Autor: Teobaldo Coronado Hurtado
Barranquillero reconocido y guapachoso de la barriada es socio inmancable del Club Bordillo. En la tienda del cachaco de la esquina allí tiene su sede; bajo la sombra refrescante de una Acacia, un almendro o un palo mango.
El nombre honorifico que reciben sus miembros, impuesto por el santandereano o el paisa que casi siempre comanda el negocio, es el de “Vecino”.
Somos todos vecinos sin distinción alguna: desde el más humilde de los moradores hasta el más encumbrado de sus contertulios. Socialmente fracasa el fanfarrón que quiera dárselas de encopetado.
En el bordillo del amplio y fresco sardinel que rodea el establecimiento aterrizan todos por igual sin miramiento alguno. Predomina por la gracia caribe la estirpe de los bacanes, es decir los manes que con su sabrosura y mamadera de gallo rinden culto a la vida de un modo, amable, optimista y simpático. La bacanería, expresión autóctona de la idiosincrasia currambera, es contraria a la chabacanería, es decir, a lo vulgar grosero y violento.

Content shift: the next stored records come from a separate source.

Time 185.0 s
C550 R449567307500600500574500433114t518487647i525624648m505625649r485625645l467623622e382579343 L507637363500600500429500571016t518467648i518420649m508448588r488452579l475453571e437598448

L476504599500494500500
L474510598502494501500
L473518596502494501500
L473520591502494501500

En ese ambiente desprevenido, locuaz, pachangoso, al aire libre, fuera de protocolos se cumplen las sesiones ordinarias y extraordinarias del mayor y mejor centro socio cultural que pueda tener la ciudad Puerta de Oro de Colombia. Sesiones ordinarias: viernes, sábado, domingo y lunes de puente.
Las extraordinarias en un día especial de la semana. Por ejemplo cuando juega el junior tú papá. De cualquiera de estas reuniones bajo el influjo reconfortante de “frías que van y frías que vienen” surge la iniciativa para organizar desde un campeonato de bola trapo hasta la comparsa o cumbiamba del próximo carnaval.
La tertulia, modus operandi, de cada una de las sesiones agota el tema del día en medio de una franca cordialidad desprovista de afanes sectarios.
Para los que residen en la cuadra, la tienda es acogedora continuación de su casa; es la generosa despensa que procura lo indispensable para el diario vivir; sin tantos subterfugios financieros. Si no hay dinero disponible, ni tarjetas de crédito el cartón envolvente de una cajetilla de cigarrillo se convierte en el vale, informal documento, donde el paisano de la tienda anota las compras al fiao del amigo convecino.
Los imponentes supermercados no han podido ni van a acabar con la modesta tienda del barrio porque es el establecimiento donde el vecindario además de resolver su insolvencia domestica despliega la necesaria solidaridad, cordial amistad y convivencia que acerca los unos a los otros como comunidad.
Alimenta y fomenta la diversa tradición cultural de las gentes de la ciudad heredada de nuestros mayores en los distintos sectores donde nacimos y vivimos.
Obvio, existen lugares comunes al espíritu barranquillero. Sin embargo, muy diferente es el estilo vivencial de los residentes en al Barrio Abajo, Rebolo o San Felipe a los que habitan en Boston, las Delicias o el Prado.
Y la tienda, como recinto acogedor del vinculante encuentro intersectorial, es una escuela, entre muchas, donde surge el auténtico sentimiento colectivo del “ñero” en su totalidad Cosmopolita.
La tienda pone a la gente en sintonía con lo que sucede en la ciudad, el país y el mundo. Malévolo atentado contra la tradición barranquillera sería que las autoridades locales, copiando el paramuno ordenamiento capitalino, suprimieran la venta de las “frías bien heladas” en nuestro querido Club Bordillo.
El dios momo nos libre de semejante atropello.